Дом потерянных душ. «Дом из песка и тумана», режиссер Вадим Перельман
- №3, март
- Марина Дроздова
«Дом из песка и тумана» (The House of Sand and Fog)
По роману Андре Дюбю III Автор сценария Шон Лоренс Отто Режиссер Вадим Перельман Операторы Роджер Дикинс, Дэвид Стоктон Художник Майя Джаван Композитор Джеймс Хорнер
В ролях: Дженнифер Коннелли, Бен Кингсли, Шорех Агдашлу, Рон Элдард и другие
Dreamworks SKG, Bigsrove Entertainment, Cobalt Media Group
США 2003
Юная Кэти (Дженнифер Коннелли), наделенная дерзновенной душой, что повела ее по тропке наркомании, худо-бедно вылечилась от наркологической зависимости, утеряв по ходу дела супруга.
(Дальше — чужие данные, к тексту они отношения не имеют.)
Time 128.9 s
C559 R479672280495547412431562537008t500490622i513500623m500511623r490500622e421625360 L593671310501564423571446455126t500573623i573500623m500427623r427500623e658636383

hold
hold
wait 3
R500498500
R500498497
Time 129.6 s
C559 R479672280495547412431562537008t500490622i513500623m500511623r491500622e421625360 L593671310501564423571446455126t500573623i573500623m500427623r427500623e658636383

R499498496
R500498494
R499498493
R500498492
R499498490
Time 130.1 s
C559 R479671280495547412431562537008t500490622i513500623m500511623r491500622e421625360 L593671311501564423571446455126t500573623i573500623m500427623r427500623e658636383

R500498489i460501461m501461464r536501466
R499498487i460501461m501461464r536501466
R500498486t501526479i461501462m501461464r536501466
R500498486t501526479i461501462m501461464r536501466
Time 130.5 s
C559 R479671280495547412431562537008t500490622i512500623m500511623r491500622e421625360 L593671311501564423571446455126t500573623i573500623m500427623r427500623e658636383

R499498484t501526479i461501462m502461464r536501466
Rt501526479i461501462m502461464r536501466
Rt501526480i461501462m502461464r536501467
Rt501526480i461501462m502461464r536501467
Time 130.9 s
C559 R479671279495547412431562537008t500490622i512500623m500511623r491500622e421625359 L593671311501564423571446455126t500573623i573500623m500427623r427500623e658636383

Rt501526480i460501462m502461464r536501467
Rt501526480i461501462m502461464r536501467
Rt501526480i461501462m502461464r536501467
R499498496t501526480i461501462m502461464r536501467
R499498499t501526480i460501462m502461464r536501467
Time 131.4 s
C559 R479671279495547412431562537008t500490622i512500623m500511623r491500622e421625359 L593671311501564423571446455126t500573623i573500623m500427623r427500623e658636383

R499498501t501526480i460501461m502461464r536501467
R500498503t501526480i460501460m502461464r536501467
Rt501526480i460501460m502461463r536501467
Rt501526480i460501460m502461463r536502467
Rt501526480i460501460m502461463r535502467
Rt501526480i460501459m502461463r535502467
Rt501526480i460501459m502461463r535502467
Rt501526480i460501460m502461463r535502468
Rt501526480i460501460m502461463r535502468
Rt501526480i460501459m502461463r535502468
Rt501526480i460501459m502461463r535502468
Ни на что нет у нее душевных сил, в том числе на то, чтобы вскрывать приносимую на дом почту и изучать содержимое продолговатых желтых конвертов. А среди них те, в которых различные учреждения любят сообщать о долгах наших. Результат не заставил себя долго ждать — где-то за сценой, за кадром свершилась бюрократическая ошибка. Кэти как владелице дома, доставшегося ей в наследство от отца, приписали некие неправильные налоги, они не были вовремя заплачены, дом выставили на аукцион и продали. Купил его бывший полковник иранской армии, а ныне эмигрант-чернорабочий и продавец из ночной лавочки Масуд Амир Берани, имя которого никто не может ни запомнить, ни правильно произнести. Он хотел бы облагородить жилище и продать его по коммерческой цене — таким образом начать карьеру риэлтора и покончить с прозябанием, за которое ему стыдно перед семьей. Такова завязка.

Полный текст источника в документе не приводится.